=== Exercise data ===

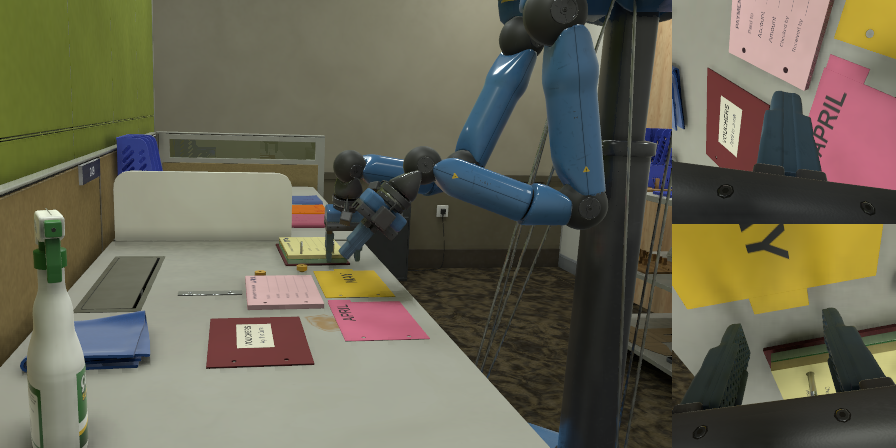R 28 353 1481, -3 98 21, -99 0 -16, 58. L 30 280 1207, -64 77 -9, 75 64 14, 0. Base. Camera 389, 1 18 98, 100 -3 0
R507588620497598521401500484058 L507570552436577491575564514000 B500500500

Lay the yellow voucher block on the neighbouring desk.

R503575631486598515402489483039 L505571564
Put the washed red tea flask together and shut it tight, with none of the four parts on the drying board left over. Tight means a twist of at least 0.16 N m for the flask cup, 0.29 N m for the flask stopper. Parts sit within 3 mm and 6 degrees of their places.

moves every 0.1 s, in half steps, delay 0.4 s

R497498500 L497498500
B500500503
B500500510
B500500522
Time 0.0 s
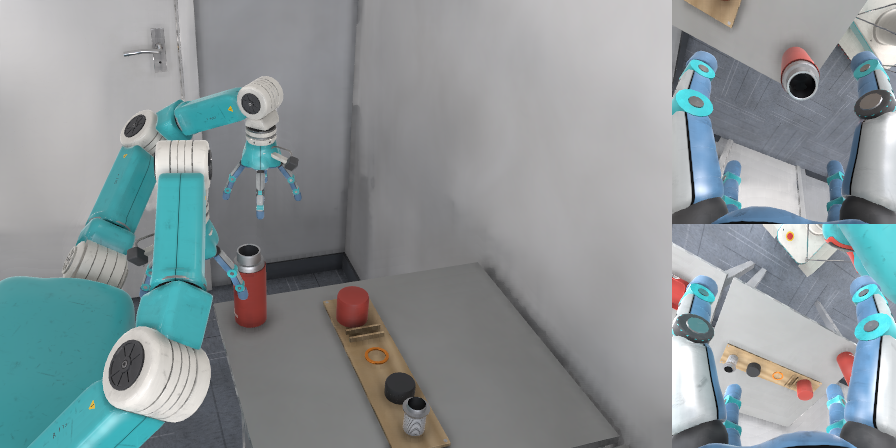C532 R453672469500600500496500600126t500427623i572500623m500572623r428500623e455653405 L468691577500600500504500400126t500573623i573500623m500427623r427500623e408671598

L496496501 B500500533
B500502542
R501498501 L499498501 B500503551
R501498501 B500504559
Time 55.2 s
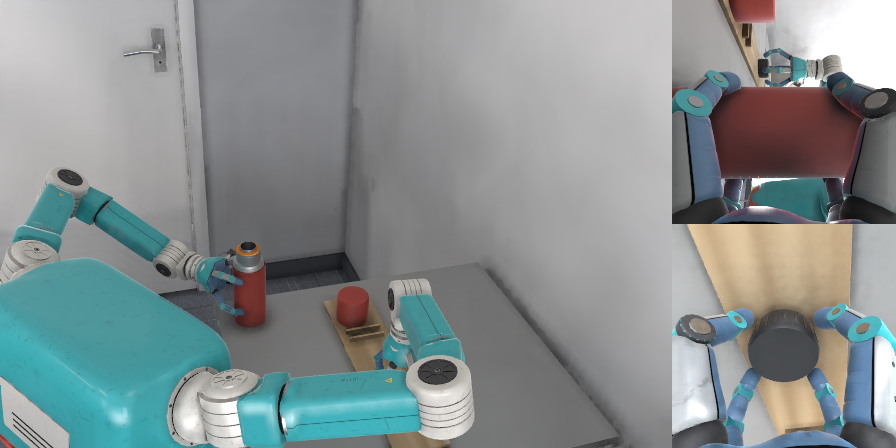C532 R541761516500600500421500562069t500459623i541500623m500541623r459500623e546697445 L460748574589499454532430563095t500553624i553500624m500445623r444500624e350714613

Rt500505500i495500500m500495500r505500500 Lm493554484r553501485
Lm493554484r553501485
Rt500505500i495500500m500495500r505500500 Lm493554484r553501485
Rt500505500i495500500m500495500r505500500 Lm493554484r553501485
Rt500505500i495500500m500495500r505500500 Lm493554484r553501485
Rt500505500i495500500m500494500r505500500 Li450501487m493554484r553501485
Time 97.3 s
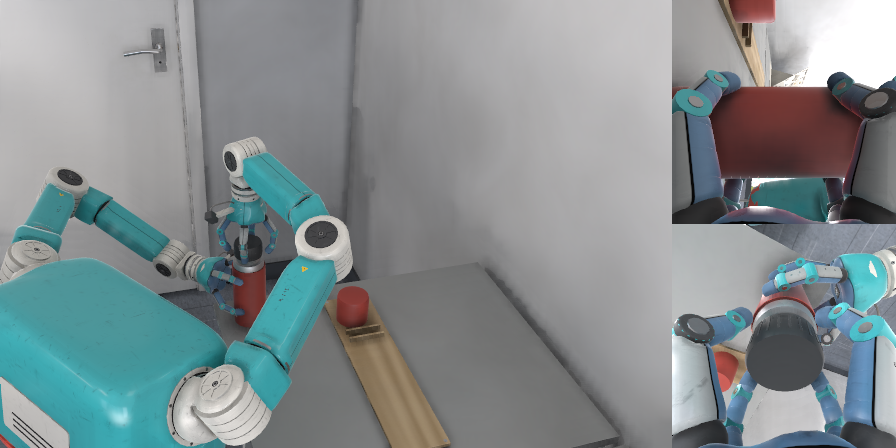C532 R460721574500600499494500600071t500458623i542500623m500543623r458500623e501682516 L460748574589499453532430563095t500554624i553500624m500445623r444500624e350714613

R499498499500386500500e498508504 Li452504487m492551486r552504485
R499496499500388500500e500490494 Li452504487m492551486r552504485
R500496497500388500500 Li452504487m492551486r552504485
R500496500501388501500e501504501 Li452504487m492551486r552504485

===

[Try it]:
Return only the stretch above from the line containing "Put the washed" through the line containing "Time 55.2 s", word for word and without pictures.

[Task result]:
Put the washed red tea flask together and shut it tight, with none of the four parts on the drying board left over. Tight means a twist of at least 0.16 N m for the flask cup, 0.29 N m for the flask stopper. Parts sit within 3 mm and 6 degrees of their places.

moves every 0.1 s, in half steps, delay 0.4 s

R497498500 L497498500
B500500503
B500500510
B500500522
Time 0.0 s
C532 R453672469500600500496500600126t500427623i572500623m500572623r428500623e455653405 L468691577500600500504500400126t500573623i573500623m500427623r427500623e408671598

L496496501 B500500533
B500502542
R501498501 L499498501 B500503551
R501498501 B500504559
Time 55.2 s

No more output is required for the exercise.